Bergerak ke kiri dan kanan, mengintip tetangga dan saudara dekat lainnya, minimal anak yang mereka miliki adalah lima orang, dan tak sedikit yang memiliki keturunan hingga 11-12 anak. Itu baru baru yang berada di sekeliling saya saja dan berdasarkan memori masa kecil hingga remaja, atas fenomena di sekeliling saya.
Ya, itu pengalaman pribadi. Tapi saya percaya, kasus ini tak hanya saya alami, melainkan mungkin terjadi pada ribuan atau bahkan jutaan orang  lainnya di Indonesia. Sebuah keluarga besar, yang besar bukan karena kelimpahan materi atau hal-hal prestisius lainnya, melainkan karena harus menghadapi tantangan sangat besar; tradisi yang memengaruhi sikap mental hingga sudut pandang, sampai dengan prinsip yang menjurus fatalis bahwa semua sudah ditentukan Tuhan dan tak ada yang dapat diubah jika sudah dikehendaki-Nya.
Sekali lagi, itu hanyalah pengalaman pribadi. Ada banyak kesulitan di sana, dan sangat banyak aral dalam proses mencari batu-bata untuk menata bangunan masa depan yang kuat dan kokoh. Sangat banyak tekanan yang harus dihadapi, sementara iklim di sekeliling menuntut untuk berlari. Saya  pribadi membayangkan kehidupan sempat terasa seperti bocah yang baru bisa berjalan namun harus berlari dengan satu ransel besar berisi batu di pundak.Â

Cerita dari pengalaman pribadi itu mungkin mewakili berbagai kemungkinan yang dapat saja terjadi jauh ke masa depan. Pemerintah boleh menggagas rencana semisal Keluarga Berencana, agar lahir keluarga-keluarga yang tak hanya memiliki anak terukur, namun juga memiliki perencanaan yang  juga dapat diukur dan mudah dicapai. Persoalannya, ada kendala dalam hal alam pikir yang gandrung terbangun di tengah masyarakat, dan itu yang tak gampang untuk dibendung.
Skeptis pada perencanaan keluarga, ini yang saya amati terutama di lingkungan masa kecil saya, kerap kali menjadi pemicu lahirnya berbagai hal negatif saat seorang anak berada di "masa depan"-nya. Seorang teman yang di masa kecil rajin ke masjid, menjadi pesaing dekat saya saat sama-sama berburu posisi sebagai juara kelas, di masa remaja menjadi pengurus masjid, namun belakangan terjebak--lagi dan  lagi--dalam narkotika.

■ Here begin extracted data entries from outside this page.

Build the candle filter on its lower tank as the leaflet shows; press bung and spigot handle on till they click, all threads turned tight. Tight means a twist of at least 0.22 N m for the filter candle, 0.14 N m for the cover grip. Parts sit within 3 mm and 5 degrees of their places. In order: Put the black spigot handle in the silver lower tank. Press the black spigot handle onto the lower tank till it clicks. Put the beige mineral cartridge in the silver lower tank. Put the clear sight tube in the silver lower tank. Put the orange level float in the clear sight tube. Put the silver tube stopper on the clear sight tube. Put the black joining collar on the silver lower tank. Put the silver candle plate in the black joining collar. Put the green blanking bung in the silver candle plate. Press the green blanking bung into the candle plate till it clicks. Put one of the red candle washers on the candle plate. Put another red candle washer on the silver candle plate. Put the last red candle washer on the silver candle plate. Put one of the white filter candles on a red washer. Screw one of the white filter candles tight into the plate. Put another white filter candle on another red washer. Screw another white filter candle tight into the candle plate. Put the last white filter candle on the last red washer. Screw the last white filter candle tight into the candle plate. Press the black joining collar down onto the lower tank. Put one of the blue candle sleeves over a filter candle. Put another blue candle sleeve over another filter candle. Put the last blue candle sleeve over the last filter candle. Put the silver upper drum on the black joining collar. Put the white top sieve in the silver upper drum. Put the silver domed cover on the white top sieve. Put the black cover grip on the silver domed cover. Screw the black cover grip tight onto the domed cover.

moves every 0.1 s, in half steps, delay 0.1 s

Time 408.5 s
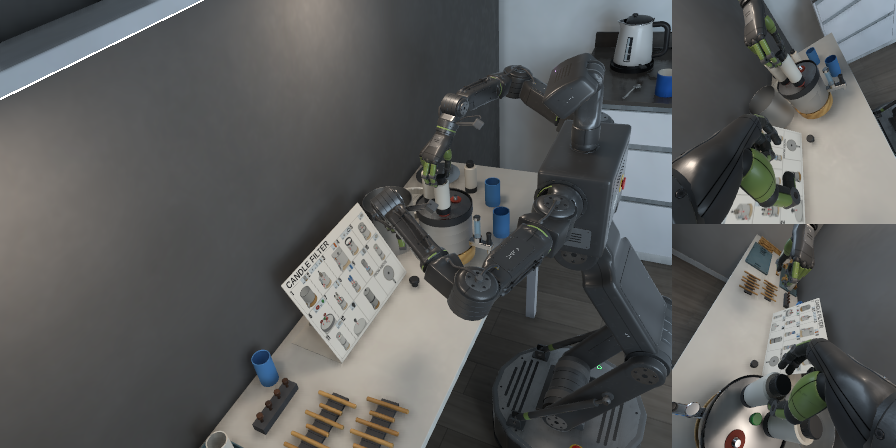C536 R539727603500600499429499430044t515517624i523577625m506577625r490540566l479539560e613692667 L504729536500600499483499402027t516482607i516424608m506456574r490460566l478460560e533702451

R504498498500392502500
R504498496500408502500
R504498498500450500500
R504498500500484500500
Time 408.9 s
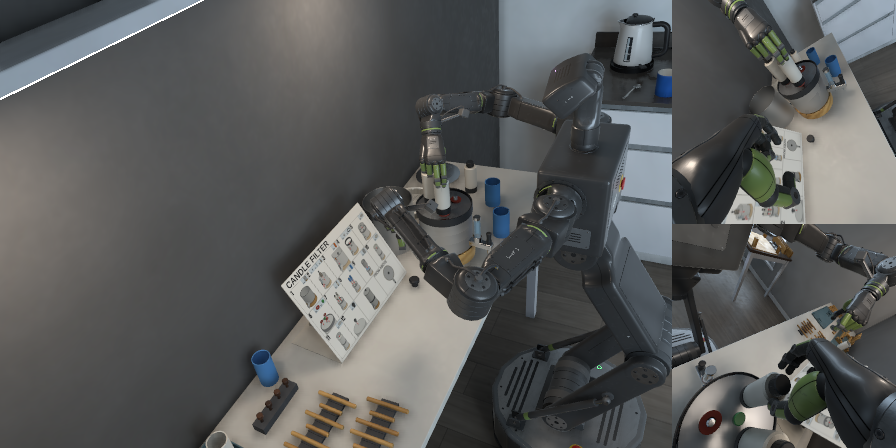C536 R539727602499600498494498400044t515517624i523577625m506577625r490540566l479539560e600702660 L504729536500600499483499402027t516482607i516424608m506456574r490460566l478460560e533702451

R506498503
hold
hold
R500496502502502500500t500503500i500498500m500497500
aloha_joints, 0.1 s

Sang teman itu memiliki prestasi tidak sedikit sejak sekolah hingga kuliah, tapi ketika memasuki usia dewasa atau persis menjelang kepala tiga justru terjerat dengan barang-barang haram, hingga membuat dia jatuh terpuruk. Sebuah kenyataan yang sempat membetot perdebatan batin saya sebagai temannya, kenapa harus seperti ini?

Fenomena yang lebih mirip drama itu justru tertangkap oleh mata saya sendiri, sejak remaja. Sebagian dari keluarga itu memiliki tradisi kekerasan di lingkaran sendiri, dan lagi-lagi sebagian mereka juga terjerembab dalam dunia narkotika. Alih-alih mampu menyelesaikan konflik berpuluh tahun yang ada dalam keluarga, mereka justru tak berdaya karena pengaruh narkotika, dan bahkan cenderung dilihat sebagai momok oleh sebagian masyarakat lainnya.
Pemandangan-pemandangan itu juga yang membuat saya mengiyakan penemuan seorang peneliti yang menyebutkan bahwa sekitar delapan dari sepuluh pelaku kriminal berasal dari keluarga yang buruk.